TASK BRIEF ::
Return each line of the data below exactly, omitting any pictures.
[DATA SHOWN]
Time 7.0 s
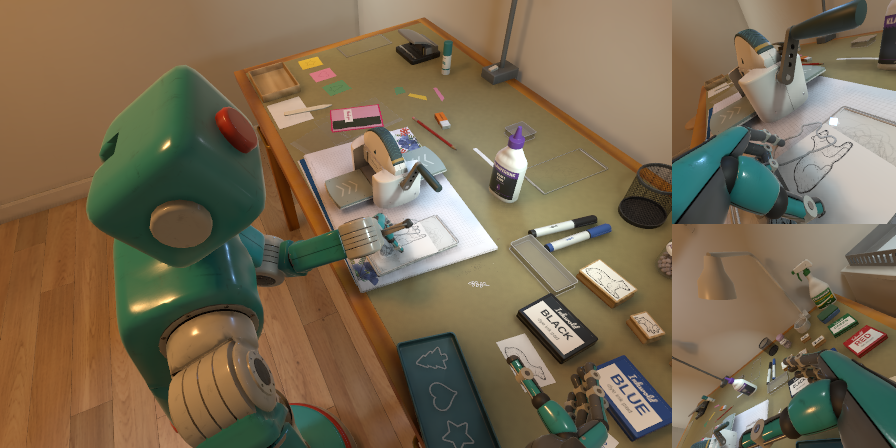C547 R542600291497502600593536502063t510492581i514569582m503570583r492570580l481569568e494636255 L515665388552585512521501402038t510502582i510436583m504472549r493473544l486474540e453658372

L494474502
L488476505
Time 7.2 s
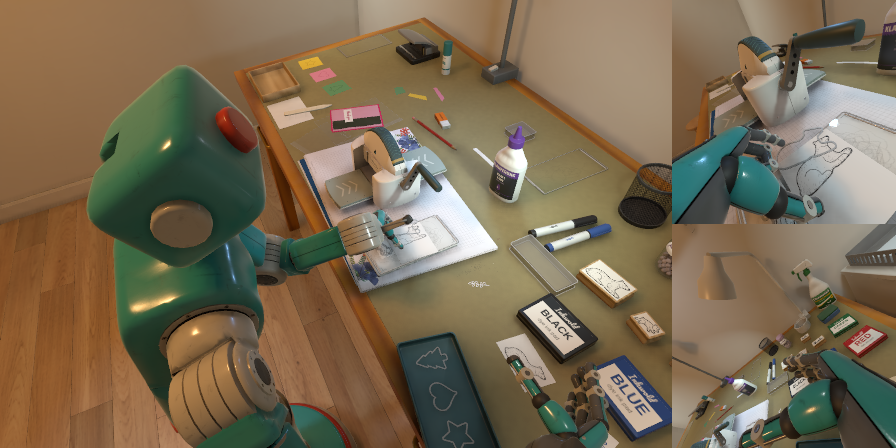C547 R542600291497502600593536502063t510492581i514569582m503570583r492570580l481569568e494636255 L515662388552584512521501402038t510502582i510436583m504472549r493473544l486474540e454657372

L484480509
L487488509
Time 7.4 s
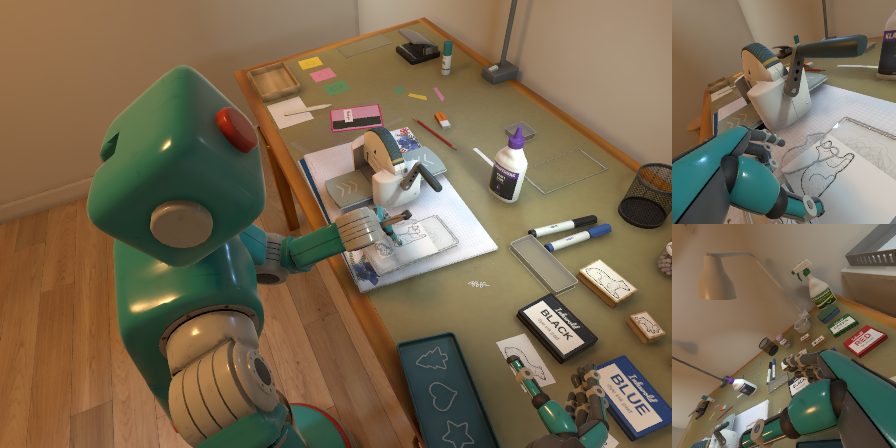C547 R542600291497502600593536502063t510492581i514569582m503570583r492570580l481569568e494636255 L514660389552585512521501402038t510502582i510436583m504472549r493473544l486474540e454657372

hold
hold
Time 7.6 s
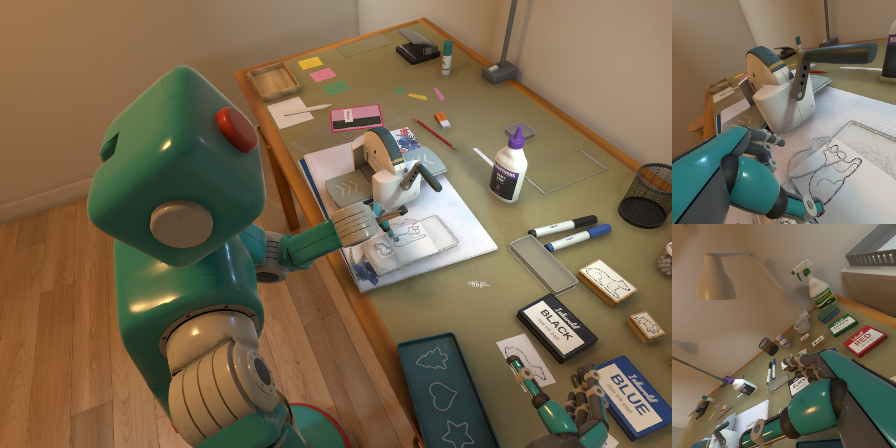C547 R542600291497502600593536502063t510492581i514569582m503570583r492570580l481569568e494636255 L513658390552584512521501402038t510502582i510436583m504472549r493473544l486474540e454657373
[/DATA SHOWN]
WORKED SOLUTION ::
Time 7.0 s
C547 R542600291497502600593536502063t510492581i514569582m503570583r492570580l481569568e494636255 L515665388552585512521501402038t510502582i510436583m504472549r493473544l486474540e453658372

L494474502
L488476505
Time 7.2 s
C547 R542600291497502600593536502063t510492581i514569582m503570583r492570580l481569568e494636255 L515662388552584512521501402038t510502582i510436583m504472549r493473544l486474540e454657372

L484480509
L487488509
Time 7.4 s
C547 R542600291497502600593536502063t510492581i514569582m503570583r492570580l481569568e494636255 L514660389552585512521501402038t510502582i510436583m504472549r493473544l486474540e454657372

hold
hold
Time 7.6 s
C547 R542600291497502600593536502063t510492581i514569582m503570583r492570580l481569568e494636255 L513658390552584512521501402038t510502582i510436583m504472549r493473544l486474540e454657373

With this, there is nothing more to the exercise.